Dipole Wakefield Suppression In High Phase Advance Detuned Linear Accelerators for the JLC/NLC Designed to Minimise Electrical Breakdown and Cumulative BBU

Abstract

Recent experiments at SLAC [1,2] and CERN [3] have revealed evidence of significant deformation in the form of ''pitting'' of the cells of the 1.8m series of structures DDS/RDDS (Damped Detuned Structure/Rounded Damped Detuned Structure). This pitting occurs in the high group velocity (v{sub g}/c = 0.012) end of the accelerating structure and little evidence of breakdown has been found in the lower group velocity end of the structure. Additional, albeit preliminary experimental evidence, suggests that shorter and lower group velocity structures have reduced breakdown events with increasing accelerating field strengths. Two designs are presented here, firstly a 90cm structure consisting of 83 cells with an initial v{sub g}/c = 0.0506 (known as H90VG5) and secondly, an even shorter structure of length 60cm consisting of 55 cells with an initial v{sub g}/c = 0.03 (known as H60VG3).

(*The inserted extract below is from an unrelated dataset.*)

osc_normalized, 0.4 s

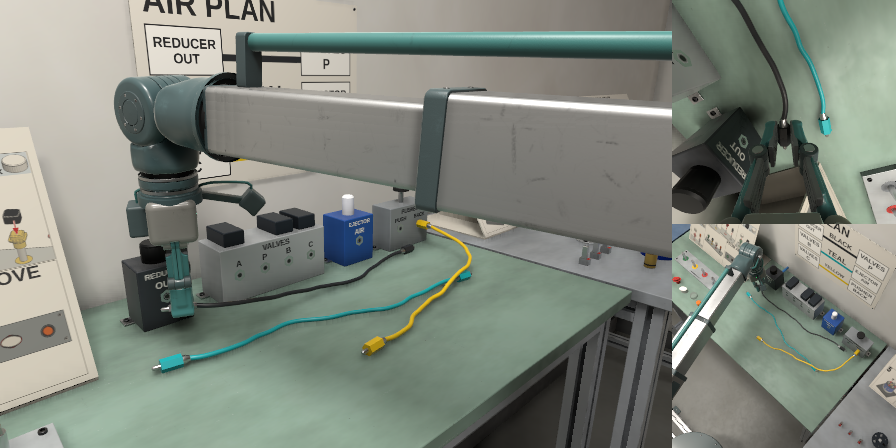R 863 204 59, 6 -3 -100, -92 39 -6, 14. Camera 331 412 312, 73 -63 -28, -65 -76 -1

The feasibility of using these structures to accelerate a charged beam over 10km is investigated. The particular issue focused upon is suppression of the dipole wakefields via detuning of the cell frequencies and by locally damping individual cells in order to avoid BBU (Beam Break Up). Results are presented on beam-induced dipole wakefields and on the beam dynamics encountered on tracking the progress of the beam through several thousand accelerating structures.